Festival song contest on again
A week after announcing to Parliament that the Jamaica Festival Song Competition would be cancelled this year due to sub-par entries, Entertainment and Culture Minister Olivia “Babsy” Grange says it’s back on the raft of activities for Jamaica’s 60th Independence celebration.
Grange made her latest pronouncement at Tuesday’s opening ceremony of the Jamaica Diaspora Conference in downtown Kingston.
“I just want to say to the Diaspora and to Jamaicans, here at home, that we will have a Festival Song Competition and we will have quality entries,” she said, adding that the deadline for entries has been extended for a week.
“What we have decided to do is to create a narrow window of one week and to invite new entries, and I have been networking the industry to get good producers, good songwriters and performers on board so that we can come up with 10 songs — and we will have a Festival Song Competition… In addition, we will have our Jamaica 60 commemorative album which will feature Koffee, Shaggy, Agent Sasco, Omi and a number of others to be announced,” she continued.
In a subsequent release sent to the Jamaica Observer, Grange said the decision to go ahead with the Jamaica Festival Song Competition, under amended rules, was decided at a Cabinet meeting on Monday.
“[And] for a limited period of one week, starting today [Tuesday], the panel will be seeking to identify an additional seven songs for the finals,” the statement read.
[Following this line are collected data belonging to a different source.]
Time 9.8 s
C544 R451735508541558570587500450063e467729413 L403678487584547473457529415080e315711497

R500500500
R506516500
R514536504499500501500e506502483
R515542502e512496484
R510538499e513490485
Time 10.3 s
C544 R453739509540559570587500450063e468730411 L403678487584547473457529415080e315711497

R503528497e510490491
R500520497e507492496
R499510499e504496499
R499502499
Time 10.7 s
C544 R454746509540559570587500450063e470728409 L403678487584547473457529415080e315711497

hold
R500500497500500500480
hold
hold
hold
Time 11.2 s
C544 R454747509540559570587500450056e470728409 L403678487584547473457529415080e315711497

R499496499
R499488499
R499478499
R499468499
Last Wednesday, during her sectoral debate presentation to Parliament in Gordon House, Grange said — like 2017 — the song competition was being cancelled due to the poor quality of entries.
A total of 123 entries were received and, of that amount, only three made the cut. The decision to cancel the Jamaica Festival Song Competition did not go down well with the public.
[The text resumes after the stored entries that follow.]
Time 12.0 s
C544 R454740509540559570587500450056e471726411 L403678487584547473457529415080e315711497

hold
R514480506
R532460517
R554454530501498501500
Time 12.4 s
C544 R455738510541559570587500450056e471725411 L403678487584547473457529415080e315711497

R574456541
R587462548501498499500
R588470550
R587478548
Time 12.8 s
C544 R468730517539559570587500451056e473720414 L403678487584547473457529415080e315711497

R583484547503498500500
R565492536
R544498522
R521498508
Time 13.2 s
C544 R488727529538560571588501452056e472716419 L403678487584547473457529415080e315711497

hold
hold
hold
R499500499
Chairman of the Diaspora Conference Committee, Don Wehby said that he was happy to hear the competition was still on.
“I must say that I was truly disappointed when I heard the [first] news. In fact, I will share a secret with you, my first memory of a Festival Song was Cherry Oh Baby which was done by Eric Donaldson in 1971,” he told the gathering at Tuesday’s conference.
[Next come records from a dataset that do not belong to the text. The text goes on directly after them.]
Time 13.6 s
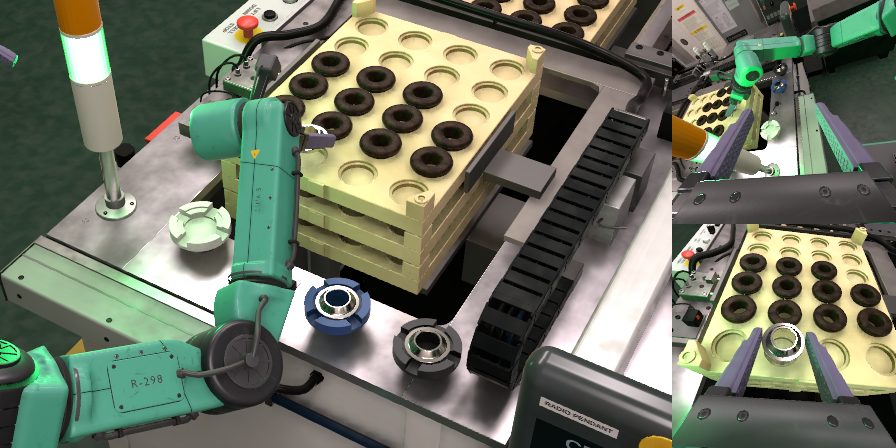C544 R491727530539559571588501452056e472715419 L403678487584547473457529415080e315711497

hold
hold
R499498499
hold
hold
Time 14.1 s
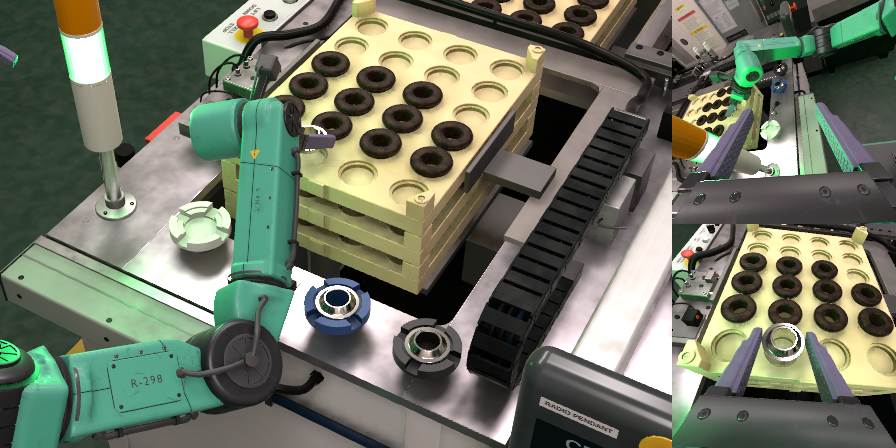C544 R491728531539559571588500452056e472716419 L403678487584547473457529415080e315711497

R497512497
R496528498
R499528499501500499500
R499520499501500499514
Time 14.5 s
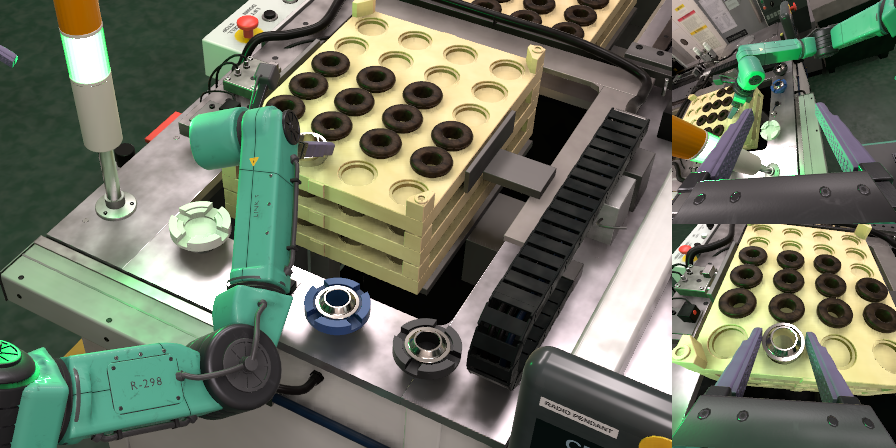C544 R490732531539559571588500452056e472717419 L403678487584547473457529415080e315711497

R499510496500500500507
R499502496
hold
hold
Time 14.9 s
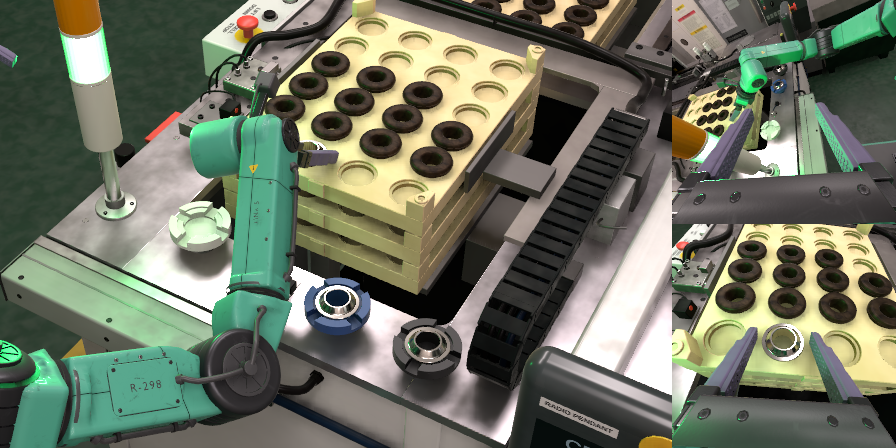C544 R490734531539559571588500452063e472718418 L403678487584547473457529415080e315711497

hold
The Jamaica Festival Song Competition was first suspended in 2013 by then Minister of Youth and Culture Lisa Hanna, who wanted to reposition the contest as well as implement a voting system by which people could select their favourite Festival Song.
At the time, Grange labelled the move as a “backward step and a disgrace”.
Started in 1966, the Festival Song Competition (formerly the Popular Song Contest) is one of the highlights of Jamaica’s Independence celebrations.
The inaugural contest was won by The Maytals with Bam Bam. Other winners include: Ba Ba Boom by The Jamaicans in 1967; Desmond Dekker & The Aces’ Intensified in 1968; Eric Donaldson’s enduring Cherry Oh Baby and Land of My Birth in 1971 and 1978, respectively; and, Give Thanks And Praises by Roy Rayon, which won in 1987.
Last year’s winner was Stacious with Jamaican Spirit.